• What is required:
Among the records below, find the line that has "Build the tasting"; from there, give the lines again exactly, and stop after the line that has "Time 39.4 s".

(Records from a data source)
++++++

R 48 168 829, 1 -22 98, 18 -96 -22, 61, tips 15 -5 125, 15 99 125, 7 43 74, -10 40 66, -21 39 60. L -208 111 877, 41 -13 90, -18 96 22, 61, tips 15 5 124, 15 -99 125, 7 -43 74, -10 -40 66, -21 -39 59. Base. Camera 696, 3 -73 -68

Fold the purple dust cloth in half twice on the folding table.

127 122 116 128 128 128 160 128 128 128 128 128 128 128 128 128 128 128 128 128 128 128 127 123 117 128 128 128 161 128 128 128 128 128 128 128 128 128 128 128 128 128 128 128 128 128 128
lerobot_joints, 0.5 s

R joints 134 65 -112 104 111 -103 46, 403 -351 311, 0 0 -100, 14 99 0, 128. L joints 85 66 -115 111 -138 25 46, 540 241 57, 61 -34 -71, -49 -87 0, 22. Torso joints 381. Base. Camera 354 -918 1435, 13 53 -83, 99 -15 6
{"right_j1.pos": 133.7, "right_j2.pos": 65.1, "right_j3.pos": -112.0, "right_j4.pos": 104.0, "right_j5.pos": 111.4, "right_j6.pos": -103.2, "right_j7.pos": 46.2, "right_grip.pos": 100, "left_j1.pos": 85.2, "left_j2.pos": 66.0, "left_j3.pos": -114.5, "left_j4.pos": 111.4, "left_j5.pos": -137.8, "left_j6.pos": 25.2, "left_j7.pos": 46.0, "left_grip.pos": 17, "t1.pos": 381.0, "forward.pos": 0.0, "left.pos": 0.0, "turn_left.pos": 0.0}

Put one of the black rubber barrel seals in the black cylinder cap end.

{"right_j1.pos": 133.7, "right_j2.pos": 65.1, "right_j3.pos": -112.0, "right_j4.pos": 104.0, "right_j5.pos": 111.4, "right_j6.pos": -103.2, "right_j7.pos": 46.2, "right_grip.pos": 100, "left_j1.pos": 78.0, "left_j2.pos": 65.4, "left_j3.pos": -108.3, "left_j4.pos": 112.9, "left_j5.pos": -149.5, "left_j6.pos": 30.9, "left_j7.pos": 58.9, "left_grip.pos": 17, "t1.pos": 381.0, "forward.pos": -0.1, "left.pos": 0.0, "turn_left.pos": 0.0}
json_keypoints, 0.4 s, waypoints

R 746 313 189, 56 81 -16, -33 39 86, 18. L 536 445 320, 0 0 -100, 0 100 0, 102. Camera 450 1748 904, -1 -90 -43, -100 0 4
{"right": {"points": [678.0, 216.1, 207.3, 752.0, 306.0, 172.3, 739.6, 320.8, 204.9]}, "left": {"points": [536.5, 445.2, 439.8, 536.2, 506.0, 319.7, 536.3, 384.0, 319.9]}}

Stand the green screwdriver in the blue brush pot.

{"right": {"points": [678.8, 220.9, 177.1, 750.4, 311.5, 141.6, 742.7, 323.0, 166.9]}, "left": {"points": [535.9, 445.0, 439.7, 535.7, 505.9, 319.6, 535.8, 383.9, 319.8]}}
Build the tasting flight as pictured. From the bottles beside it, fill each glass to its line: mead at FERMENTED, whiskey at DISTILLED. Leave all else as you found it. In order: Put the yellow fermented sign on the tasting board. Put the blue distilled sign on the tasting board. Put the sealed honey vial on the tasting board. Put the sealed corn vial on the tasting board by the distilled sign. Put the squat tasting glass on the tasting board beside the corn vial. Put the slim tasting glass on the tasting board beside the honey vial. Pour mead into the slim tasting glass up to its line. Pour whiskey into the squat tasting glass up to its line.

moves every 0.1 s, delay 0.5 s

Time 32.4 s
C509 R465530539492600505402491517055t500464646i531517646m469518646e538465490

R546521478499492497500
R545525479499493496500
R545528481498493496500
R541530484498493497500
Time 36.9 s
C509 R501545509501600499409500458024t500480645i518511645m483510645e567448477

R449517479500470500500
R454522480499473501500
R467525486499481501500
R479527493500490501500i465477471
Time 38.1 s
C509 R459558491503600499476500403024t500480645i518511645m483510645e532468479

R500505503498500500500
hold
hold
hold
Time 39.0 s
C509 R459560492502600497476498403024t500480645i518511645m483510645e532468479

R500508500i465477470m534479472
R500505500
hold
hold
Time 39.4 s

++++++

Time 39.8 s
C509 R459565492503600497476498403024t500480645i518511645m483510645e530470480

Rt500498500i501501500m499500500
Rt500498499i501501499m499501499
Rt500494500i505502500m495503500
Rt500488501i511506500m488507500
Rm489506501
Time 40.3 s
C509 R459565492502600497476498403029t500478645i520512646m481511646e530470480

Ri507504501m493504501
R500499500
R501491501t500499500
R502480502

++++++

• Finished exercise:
Build the tasting flight as pictured. From the bottles beside it, fill each glass to its line: mead at FERMENTED, whiskey at DISTILLED. Leave all else as you found it. In order: Put the yellow fermented sign on the tasting board. Put the blue distilled sign on the tasting board. Put the sealed honey vial on the tasting board. Put the sealed corn vial on the tasting board by the distilled sign. Put the squat tasting glass on the tasting board beside the corn vial. Put the slim tasting glass on the tasting board beside the honey vial. Pour mead into the slim tasting glass up to its line. Pour whiskey into the squat tasting glass up to its line.

moves every 0.1 s, delay 0.5 s

Time 32.4 s
C509 R465530539492600505402491517055t500464646i531517646m469518646e538465490

R546521478499492497500
R545525479499493496500
R545528481498493496500
R541530484498493497500
Time 36.9 s
C509 R501545509501600499409500458024t500480645i518511645m483510645e567448477

R449517479500470500500
R454522480499473501500
R467525486499481501500
R479527493500490501500i465477471
Time 38.1 s
C509 R459558491503600499476500403024t500480645i518511645m483510645e532468479

R500505503498500500500
hold
hold
hold
Time 39.0 s
C509 R459560492502600497476498403024t500480645i518511645m483510645e532468479

R500508500i465477470m534479472
R500505500
hold
hold
Time 39.4 s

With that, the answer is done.